Hukukun "en kötü olasılık" üzerine kurgulanması doğaldır. Netice de varoluşunu "anlaşmazlığa" borçlu olan bir sistem.
Herkesten her kötülüğü bekliyor hukuk. En mülayimimiz, karıncayı incitmeyenimiz bile onun gözünde her an karısını öldürebilecek, casusluk yapabilecek, iş ortağını dolandırabilecek potansiyel birer suçluyuz.
Bu nedenle hukukun öngörülerini hep olumsuzluklar üzerine şekillendirmesi, "hepimize kötü bakması" normal.
Siyaset ise, pesimist hukukun karşısında sivil alanı temsil eden bir optimist.
Ukalalık etmek için kötümser ve iyimser kelimeleri yerine pesimist ve optimist kavramlarını kullanmıyorum.
Zira bir anlamı da çocuklar için tasarlanmış küçük tek yelkenli olan optimist, siyaset ve hukuk ayrımın ruhunu harika özetliyor.
Siyaset, tıpkı denizde küçücük çocuklara güvenen özgüven sahibi ebeveyn gibi, ikna etmeye çalıştığı seçmene güven üzerine kuruludur.
Bu yüzden siyaset, hukukun aksine vatandaşlara her an madik atacak sinsiler olarak bakmaz. Tam aksine onları, kaynakları en mantıklı ve verimli şekilde kullanacağı siyasi projesine ortak olan rasyonel ve iyi niyetli özneler olarak görür.
Tabii ki siyasetçi kendisi de bir özneyse, vesayet odaklarınca yönetilen bir nesne değilse...
Sartre'ın varoluşa dair külliyatını, bizim buraların ağzıyla bir cümlede özetleyen o harika sözümüzle söylersek:
Kişi kendinden bilir işi, karşısındakini.

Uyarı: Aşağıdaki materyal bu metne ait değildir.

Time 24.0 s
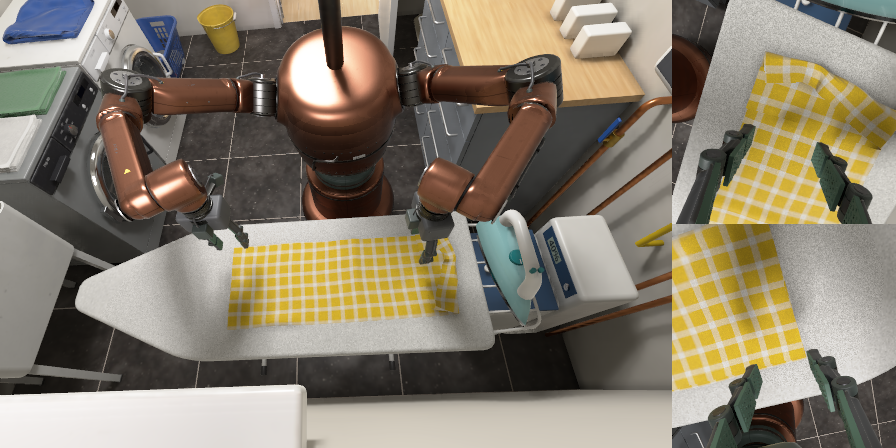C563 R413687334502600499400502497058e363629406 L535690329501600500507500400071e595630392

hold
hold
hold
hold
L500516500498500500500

Siyasetçinin aptalı ikna edeceği seçmeni aptal görendir....
Siyasetçinin kötüsü de vatandaşı, rakibini kötü kabul eden...
Her seçim, referandum döneminde siyasilerimizin konuşmalarına bakınca demokrasinin diyalektiğindeki bu temel ilişki geliyor aklıma.
Son anayasa değişikliğine hayır diyen siyasilere bir bakın. Sanki halkı ikna etmeye çalışan, onlara güvenen ortalama bir siyasi aktör değil, rakibini kötülüğünden seçmeni aptallığından yanlışı tercih edecek potansiyel suçlu olarak gören birer savcı her biri.
Onlara göre parlamenter sistemden Cumhurbaşkanlığı sistemine geçmeyi isteyen siyasi rakipleri çok kötü insanlar.
Binali Yıldırım, Devlet Bey ve hatta seçilmiş Cumhurbaşkanı Erdoğan bile Türkiye'yi mahvetmek istiyorlar!
Hatta bunun için, üzerinde durdukları köprüyü dinamitlemek üzere, arada buluşup ülkeyi nasıl batırırız diye düşünüyorlar!
Neyin kafasından olduğu merak ettiğimiz halüsinasyonları bitmedi, devamı da var...
Onlara göre, James Bond filmlerinin kötü adamını aratmayan bu Doktor No tipi siyasetçilere güvenen seçmenler de istisnasız aptallar.
Evet, evet sizden bahsediyorlar sayın sivil siyasilerimiz.
Ve yine onlara göre, Türk halkının yarısından fazlasını oluşturan vatandaşlar ve siyasi temsilcileri nihayetinde başarırlarsa... Söyledikleri gibi Türkiye Cumhurbaşkanlığı sistemine geçerse batacak, çökecek, bölünecek, hepimiz esir olacağız, kimse özgür olmayacak...
Lütfen biraz saygı! Hakikaten bize, seçmenlerinize ayıp ediyorsunuz. Zekamızla dalga geçiyorsunuz beyler bayanlar...
Sakallı Celal'in dediği gibi;
Tanzimat ilan ettik, olmadı. Meşrutiyet ilan ettik, olmadı. Cumhuriyet ilan ettik, olmadı. Belki biraz da ciddiyet ilan etsek, sürekli halka aptal, kötü diyen bu siyasetten beslenme asalaklardan kurtulur muyuz sizce?
Can Yücel yaşasa, "Olmak ya da olmak" diyen Shakespeare'e sardığı gibi, Sakallı Celal'e de takılırdı belki.
"Bir ihtimal daha var" diyerek eklerdi belki: "O da Cumhurbaşkanlığı mı dersin?